What Caused Dade's Absent Ballot Blunder On Sunday
MIAMI (CBS4) – When Miami-Dade election department workers locked the doors of their Doral headquarters on voters who showed up to vote by absentee ballot on Sunday, anger spread through the line of nearly 200 people and lingered even after voting resumed about an hour later.
Lida Rodriguez-Taseff, Chair of the Miami-Dade Election Reform Coalition, described the situation as she saw it.
"What we're seeing out here today is a little bit of chaos and a lot of incompetence rolled into one and it's too bad that we don't seem to be able to get his stuff right," said Rodriguez-Taseff.
Miami-Dade District 7 County Commissioner Xavier Suarez said he had no idea the elections department headquarters was going to open for absentee voting on Sunday even though elections officials say the decision was made Saturday night.
"We were not aware until people started complaining at 3 p.m. it had been shut down," said Suarez.
Suarez said although the county was hindered by the shortened early voting period, only eight days compared to 14 days during the last presidential election in 2008, he felt the early voting process in Miami-Dade could have gone much more smoothly.
He said he felt "a little bit of frustration" about how early voting was handled.
"We should have had a lot more voting locations in retrospect. We were planning based on 2008 which was a huge turnout year and I'm not sure how the mathematics were wrong, the metrics somehow went wrong here in the planning," said Suarez.
District 4 Commissioner Sally Heyman said most of the blame lies with Governor Rick Scott and the shorter early voting time.
"More hours, more days are what's needed," she said.
She said the county did the best it could with the resources it had, but added that more early voting sites would have helped.
"We only had 20 sites in all of Dade County," she pointed out.
Heyman said the elections office has listened to concerns throughout the early voting process.
"I am on speed dial with the elections department with the issues that have concerns come forward.

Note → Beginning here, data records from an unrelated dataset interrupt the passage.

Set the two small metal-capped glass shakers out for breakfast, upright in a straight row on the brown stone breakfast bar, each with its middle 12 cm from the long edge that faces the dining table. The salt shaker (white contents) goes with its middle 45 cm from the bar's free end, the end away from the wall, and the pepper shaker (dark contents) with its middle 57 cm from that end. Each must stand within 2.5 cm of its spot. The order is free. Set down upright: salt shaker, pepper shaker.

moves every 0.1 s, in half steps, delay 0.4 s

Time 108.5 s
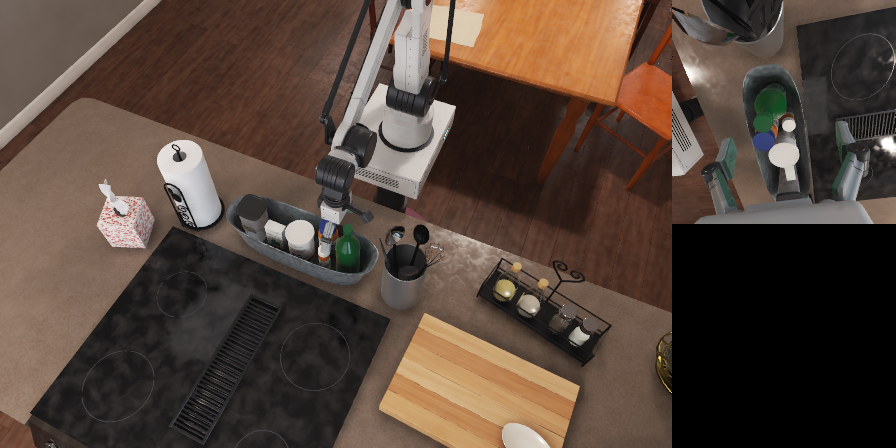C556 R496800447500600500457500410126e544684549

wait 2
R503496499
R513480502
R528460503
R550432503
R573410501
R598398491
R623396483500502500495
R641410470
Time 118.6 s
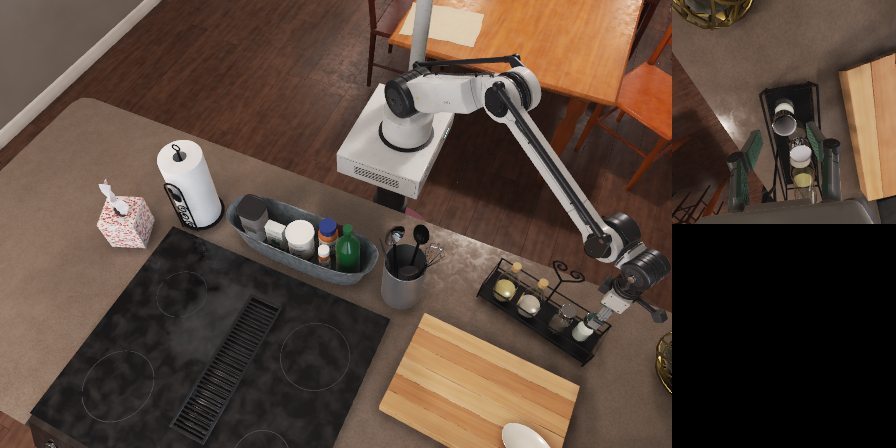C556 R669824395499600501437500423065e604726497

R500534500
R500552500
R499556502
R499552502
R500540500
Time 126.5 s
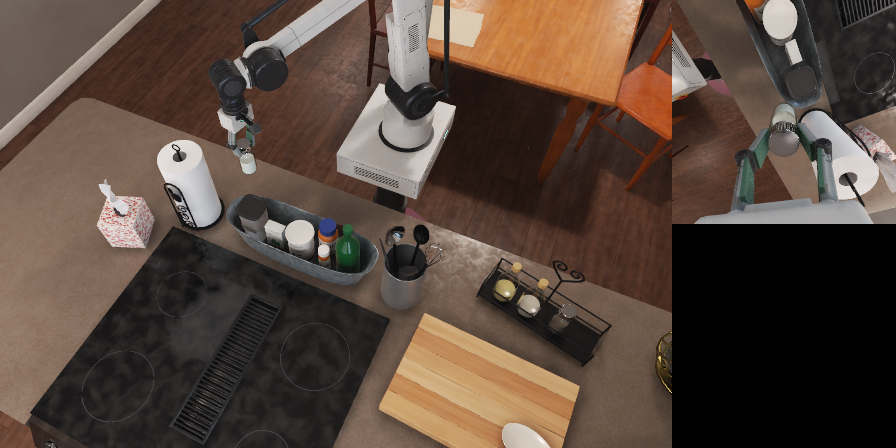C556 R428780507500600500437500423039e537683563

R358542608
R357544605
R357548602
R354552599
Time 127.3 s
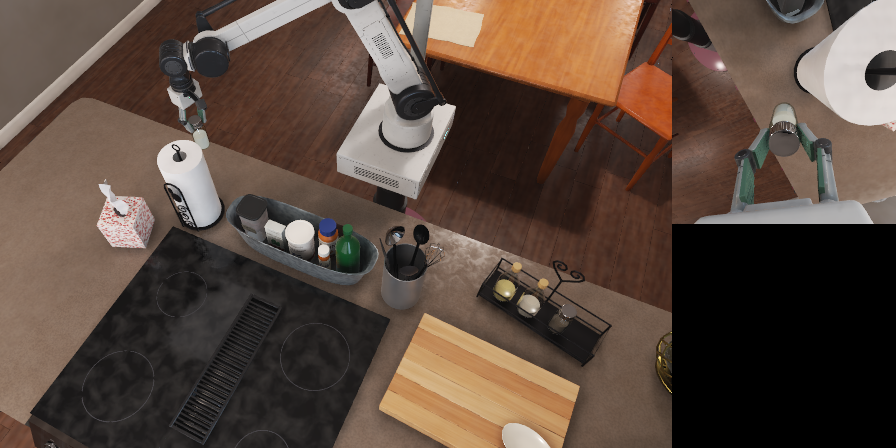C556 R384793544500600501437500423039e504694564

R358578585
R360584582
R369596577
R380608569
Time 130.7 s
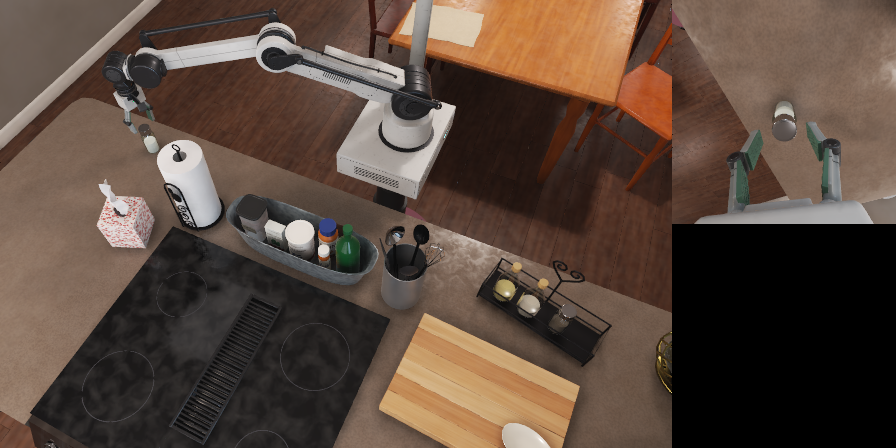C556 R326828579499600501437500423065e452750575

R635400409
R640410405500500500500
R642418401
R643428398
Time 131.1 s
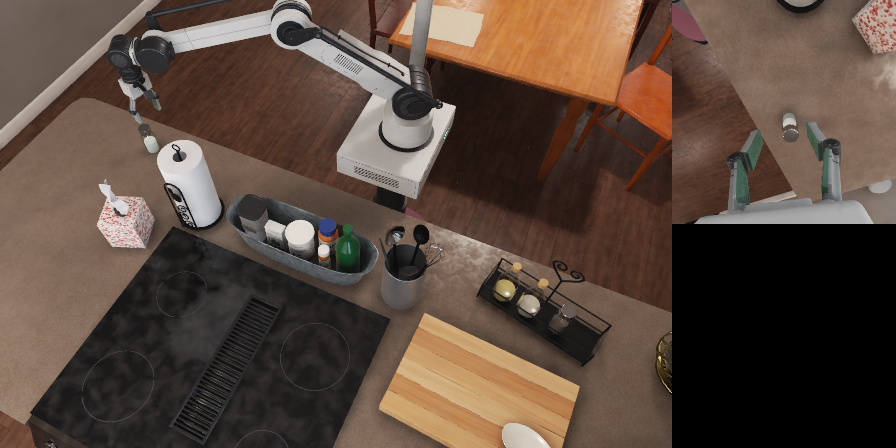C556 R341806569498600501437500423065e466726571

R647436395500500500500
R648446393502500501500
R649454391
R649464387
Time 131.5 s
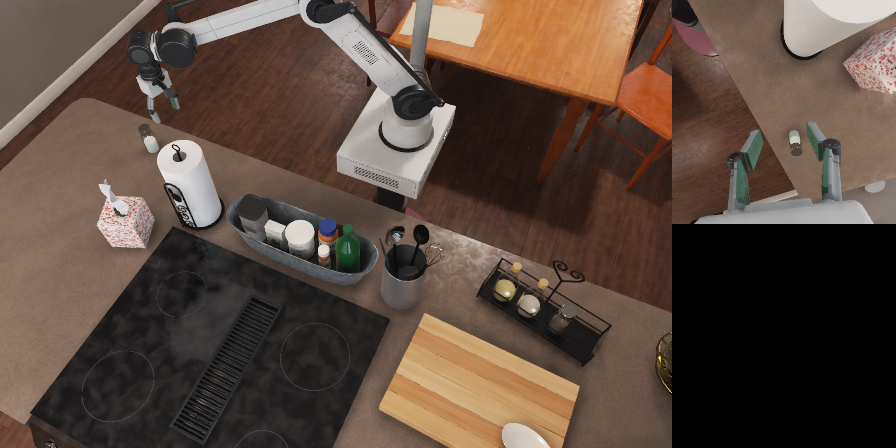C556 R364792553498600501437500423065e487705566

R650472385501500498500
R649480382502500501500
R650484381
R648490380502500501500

They've been incredibly responsive." she said.
Still, Rodriguez Taseff said she fears the early voting issues could become more than just an inconvenience.
"Start praying and hoping it's not close on Tuesday because if it's close and all these votes have to be recounted or people start wondering whether votes were suppressed because of long lines and lack of early voting options," said Rodriguez-Taseff. "I think people are going to start looking again at Florida and say we can't get it right again."